# share my python solutions dealt with two basic conditions

• ``````import random
class Solution(object):
nums=[]
def __init__(self, nums):
"""
:type nums: List[int]
:type numsSize: int
"""
self.nums=nums
def pick(self, target):
"""
:type target: int
:rtype: int
"""
#if the nums is sorted
if self.nums==sorted(self.nums):
L=-1
for i in range(len(self.nums)):
if self.nums[i]==target:
L=i
break
R=L
for j in range(len(self.nums)-1,0,-1):
if self.nums[j]==target:
R=j
break
return random.randint(L,R)
#if the nums isn't sorted
else:
index=[]
for i in range(len(self.nums)):
if self.nums[i]==target:
index.append(i)
return index[random.randint(0,len(index)-1)]
``````

1. Most people may use dictionary to count every element's index , but this is redundancy, and the compiler will tell you " memory is limited".
2. when dealing with sorted array, we just use two pointers: L,R to know
target's inedx range, then return its index by random!

• This post is deleted!

• @sa1velet I think my solution does the similar logic as your sorted part, and I sorted it firstly. But not sure why it gave me wrong answer. Any ideas? Thanks in advance.

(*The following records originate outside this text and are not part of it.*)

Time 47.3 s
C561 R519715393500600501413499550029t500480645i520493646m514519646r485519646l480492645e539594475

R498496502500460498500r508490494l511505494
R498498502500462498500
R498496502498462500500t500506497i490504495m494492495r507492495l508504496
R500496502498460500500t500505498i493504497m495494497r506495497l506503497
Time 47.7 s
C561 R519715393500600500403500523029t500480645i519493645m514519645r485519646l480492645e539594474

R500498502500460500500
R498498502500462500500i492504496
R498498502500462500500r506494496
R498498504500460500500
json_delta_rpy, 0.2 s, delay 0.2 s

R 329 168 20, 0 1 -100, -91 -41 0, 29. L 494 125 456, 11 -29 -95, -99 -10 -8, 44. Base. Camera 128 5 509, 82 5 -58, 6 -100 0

``````def __init__(self, nums):
"""
:type nums: List[int]
:type numsSize: int
"""
nums.sort()
self.nums = nums

def pick(self, target):
"""
:type target: int
:rtype: int
"""
last_duplicate_i = 0
duplicate_num = 0
for i in xrange(len(self.nums)):
if self.nums[i] == target:

last_duplicate_i = i
duplicate_num += 1

start_duplicate_i = last_duplicate_i - duplicate_num + 1
return random.randint(start_duplicate_i, last_duplicate_i)``````

• @helloworld00 if sort nums directly, the original index will be changed.

• @huhu87 Yes indeed. How silly I am! Thanks!